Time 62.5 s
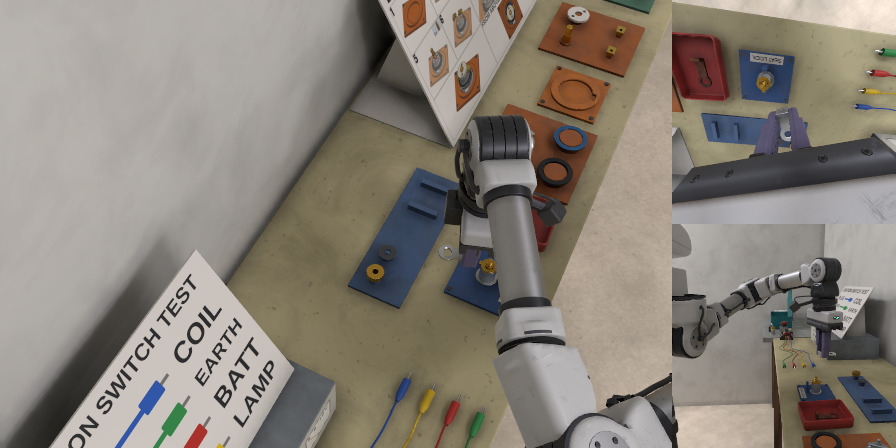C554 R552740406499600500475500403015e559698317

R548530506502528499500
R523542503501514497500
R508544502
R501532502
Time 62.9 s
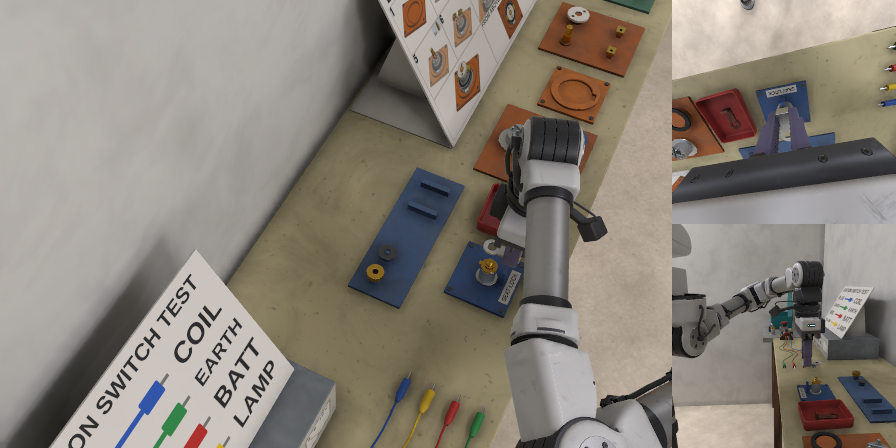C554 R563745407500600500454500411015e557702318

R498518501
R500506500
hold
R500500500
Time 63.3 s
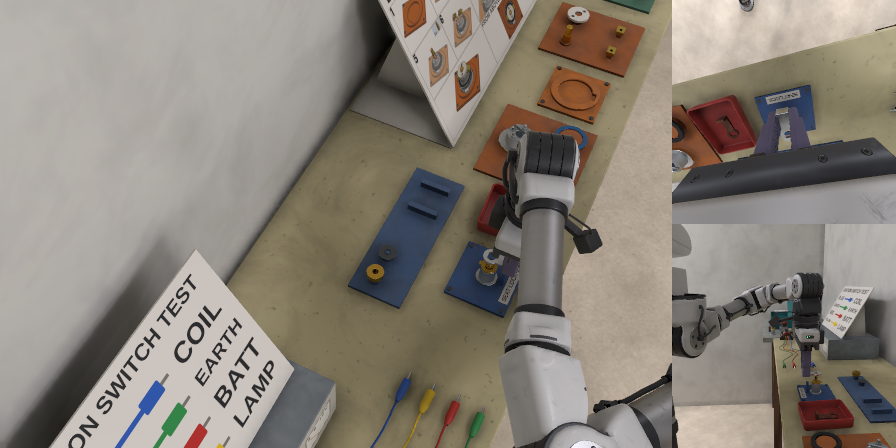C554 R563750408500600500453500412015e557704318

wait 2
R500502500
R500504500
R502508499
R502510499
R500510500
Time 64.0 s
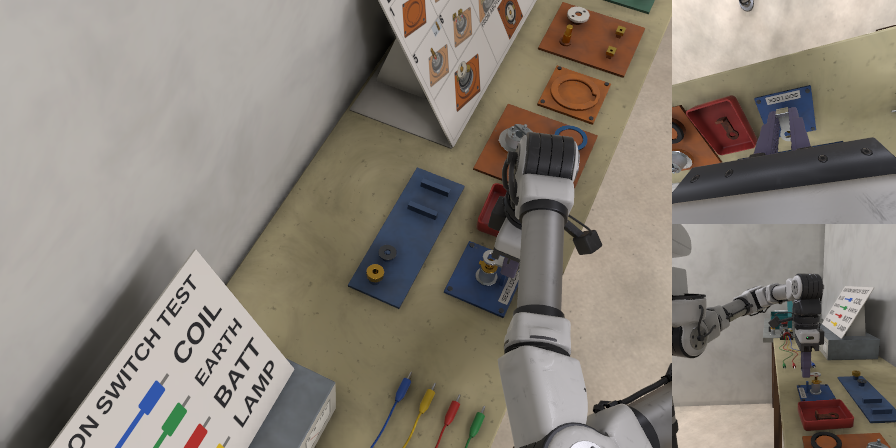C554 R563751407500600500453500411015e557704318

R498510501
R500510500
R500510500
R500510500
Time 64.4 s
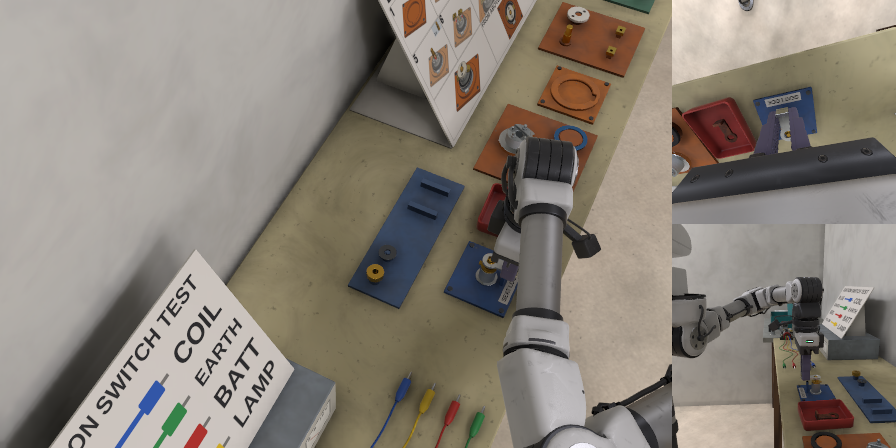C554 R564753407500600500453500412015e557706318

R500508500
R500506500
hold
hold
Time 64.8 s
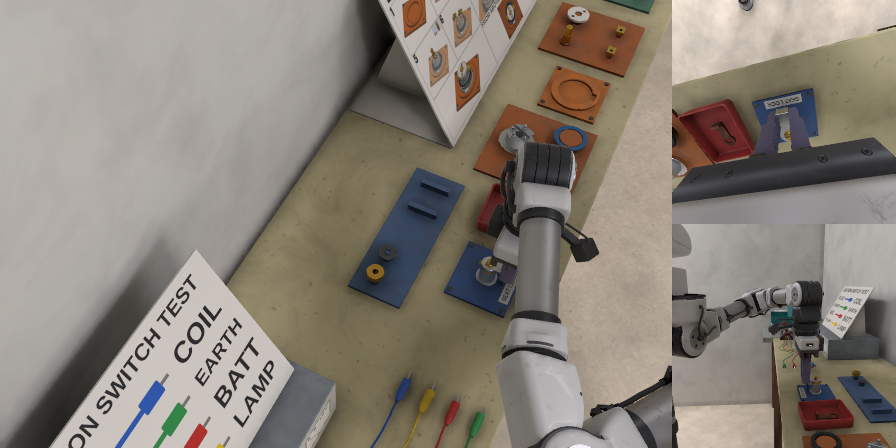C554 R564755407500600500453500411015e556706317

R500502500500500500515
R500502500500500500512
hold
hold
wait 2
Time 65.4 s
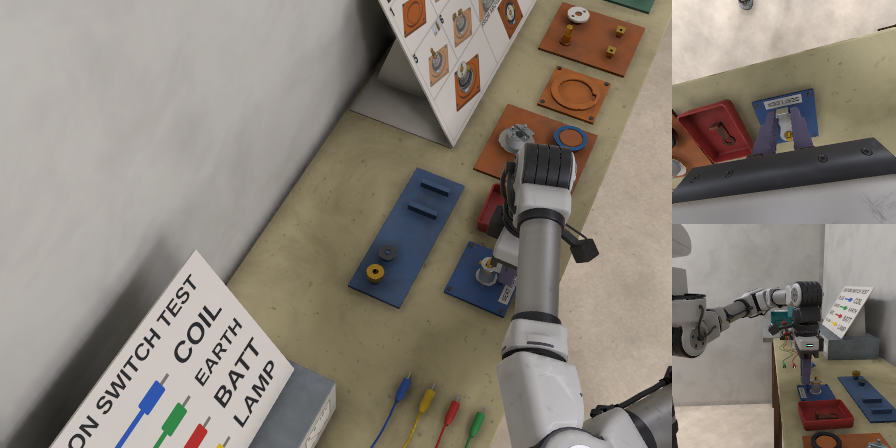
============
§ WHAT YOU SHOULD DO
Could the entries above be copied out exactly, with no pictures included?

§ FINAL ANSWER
Time 62.5 s
C554 R552740406499600500475500403015e559698317

R548530506502528499500
R523542503501514497500
R508544502
R501532502
Time 62.9 s
C554 R563745407500600500454500411015e557702318

R498518501
R500506500
hold
R500500500
Time 63.3 s
C554 R563750408500600500453500412015e557704318

wait 2
R500502500
R500504500
R502508499
R502510499
R500510500
Time 64.0 s
C554 R563751407500600500453500411015e557704318

R498510501
R500510500
R500510500
R500510500
Time 64.4 s
C554 R564753407500600500453500412015e557706318

R500508500
R500506500
hold
hold
Time 64.8 s
C554 R564755407500600500453500411015e556706317

R500502500500500500515
R500502500500500500512
hold
hold
wait 2
Time 65.4 s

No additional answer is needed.